Keras 2 fit_generator UserWarning: `steps_per_epoch` is not the same as the Keras 1 argument `samples_per_epoch`

Jan Slominski picture Jan Slominski · Sep 20, 2017 · Viewed 7.5k times · Source

I'm using Keras 2.0.8 with Python 3 kernel in Jupyter Notebook. My backend is TensorFlow 1.3 and I'm developing on Mac.

Whenever I'm using fit_generator() I'm getting following warning:

/Users/username/anaconda/envs/tensorflow/lib/python3.6/site-packages/ipykernel/main.py:5: UserWarning: The semantics of the Keras 2 argument steps_per_epoch is not the same as the Keras 1 argument samples_per_epoch. steps_per_epoch is the number of batches to draw from the generator at each epoch. Basically steps_per_epoch = samples_per_epoch/batch_size. Similarly nb_val_samples->validation_steps and val_samples->steps arguments have changed. Update your method calls accordingly. /Users/username/anaconda/envs/tensorflow/lib/python3.6/site-packages/ipykernel/main.py:5: UserWarning: Update your fit_generator call to the Keras 2 API: fit_generator(<keras.pre..., steps_per_epoch=60000, validation_data=<keras.pre..., epochs=1, validation_steps=10000)

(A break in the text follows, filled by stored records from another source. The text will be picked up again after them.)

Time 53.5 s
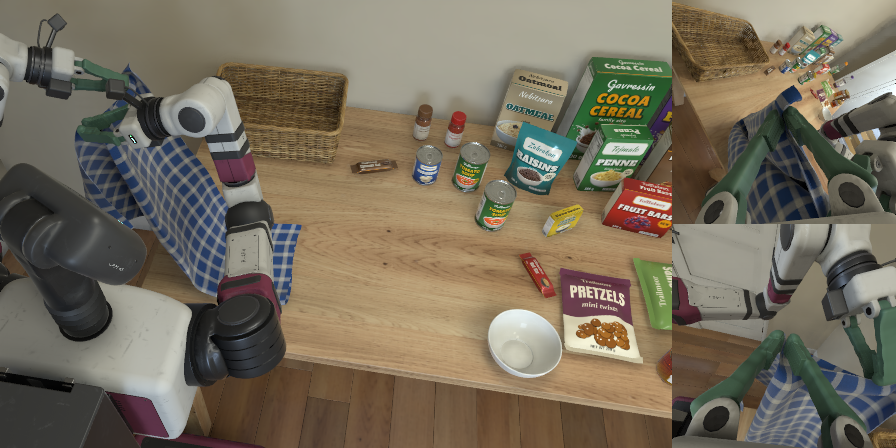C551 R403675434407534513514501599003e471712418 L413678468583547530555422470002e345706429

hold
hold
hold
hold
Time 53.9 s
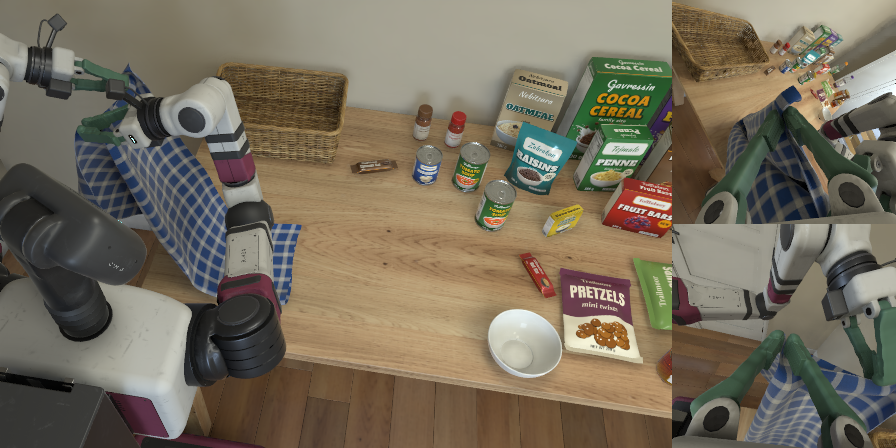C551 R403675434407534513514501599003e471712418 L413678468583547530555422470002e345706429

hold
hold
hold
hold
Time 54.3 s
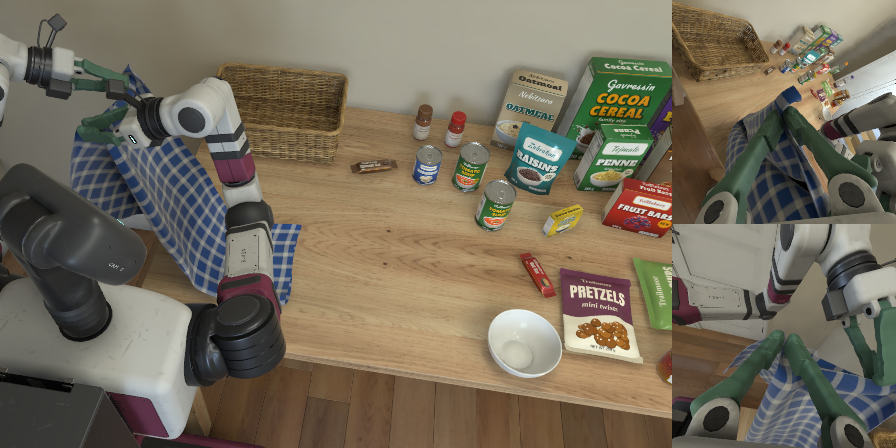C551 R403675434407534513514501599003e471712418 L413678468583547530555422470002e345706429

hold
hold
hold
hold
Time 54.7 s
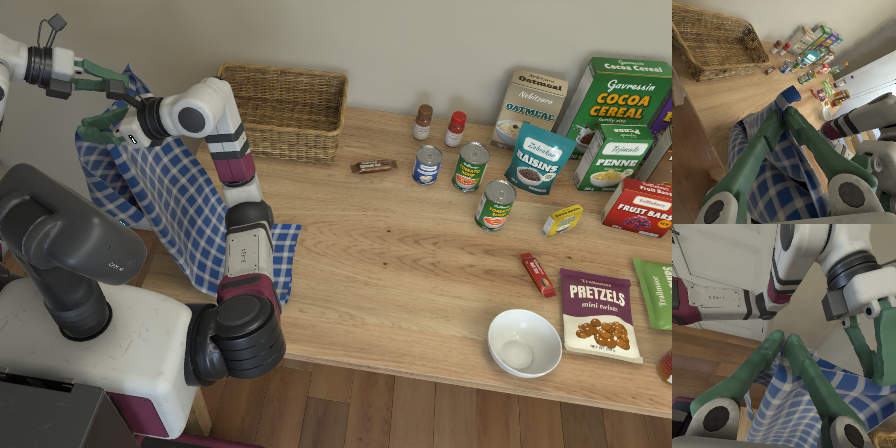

Below is the code for my model (simple MNIST linear classifier but I'm getting this warning for every model I use):

model = Sequential([
    Lambda(normalize_input, input_shape=(1, 28, 28)),
    Flatten(),
    Dense(10, activation='softmax')
])
model.compile(Adam(),
              loss='categorical_crossentropy',
              metrics=['accuracy'])

And this is my fit_generator() call:

model.fit_generator(batches, 
                 steps_per_epoch=steps_per_epoch, 
                 nb_epoch=1, 
                 validation_data=test_batches, 
                 nb_val_samples=test_batches.n)

I understand what this warning is telling me. This is not a problem in my case. How can I get rid of it?

Answer

Yu-Yang picture Yu-Yang · Sep 20, 2017

This warning occurs if there's any Keras 1.0 keyword in your function call. Update your function call by replacing nb_epoch with epochs, and nb_val_samples with validation_steps.